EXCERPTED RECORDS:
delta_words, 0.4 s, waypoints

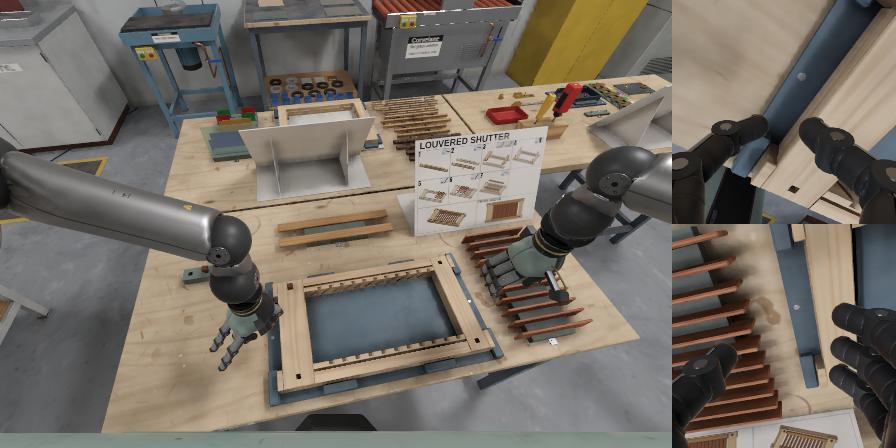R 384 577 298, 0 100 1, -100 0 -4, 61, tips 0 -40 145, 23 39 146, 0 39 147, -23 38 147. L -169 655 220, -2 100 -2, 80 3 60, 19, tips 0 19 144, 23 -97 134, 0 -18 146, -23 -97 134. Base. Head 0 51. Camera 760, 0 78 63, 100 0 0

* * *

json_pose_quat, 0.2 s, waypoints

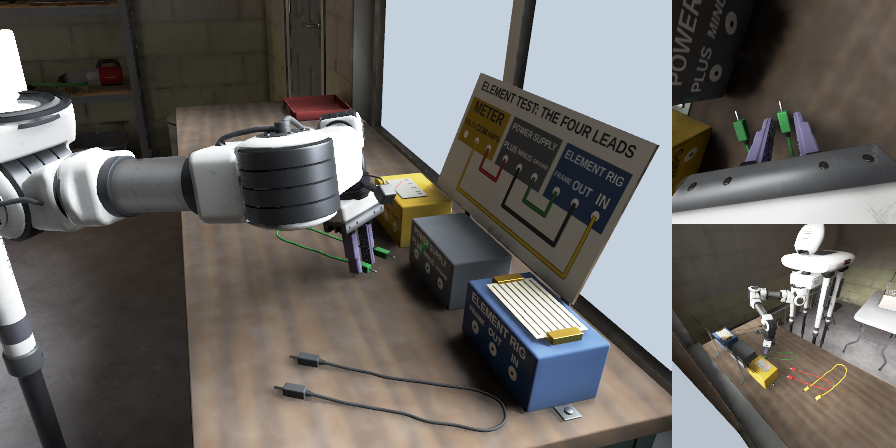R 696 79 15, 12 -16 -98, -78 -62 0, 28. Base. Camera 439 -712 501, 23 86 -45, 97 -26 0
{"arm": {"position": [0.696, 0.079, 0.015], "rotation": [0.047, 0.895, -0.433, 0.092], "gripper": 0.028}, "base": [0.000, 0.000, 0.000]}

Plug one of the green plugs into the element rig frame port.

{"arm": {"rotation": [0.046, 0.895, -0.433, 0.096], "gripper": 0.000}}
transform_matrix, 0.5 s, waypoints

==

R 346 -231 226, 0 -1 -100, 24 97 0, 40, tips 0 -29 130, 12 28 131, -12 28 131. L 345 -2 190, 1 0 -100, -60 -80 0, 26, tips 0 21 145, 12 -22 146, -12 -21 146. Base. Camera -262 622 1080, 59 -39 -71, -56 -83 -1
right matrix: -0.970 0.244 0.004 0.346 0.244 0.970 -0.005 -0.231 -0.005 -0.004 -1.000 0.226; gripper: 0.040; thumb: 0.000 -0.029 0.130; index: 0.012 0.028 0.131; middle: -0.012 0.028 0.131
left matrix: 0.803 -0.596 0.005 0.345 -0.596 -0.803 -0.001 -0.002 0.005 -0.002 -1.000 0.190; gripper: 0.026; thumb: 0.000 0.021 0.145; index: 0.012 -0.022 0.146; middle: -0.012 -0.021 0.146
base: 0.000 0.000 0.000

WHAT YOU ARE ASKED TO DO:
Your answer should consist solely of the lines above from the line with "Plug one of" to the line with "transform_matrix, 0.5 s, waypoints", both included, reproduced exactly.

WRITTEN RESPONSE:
Plug one of the green plugs into the element rig frame port.

{"arm": {"rotation": [0.046, 0.895, -0.433, 0.096], "gripper": 0.000}}
transform_matrix, 0.5 s, waypoints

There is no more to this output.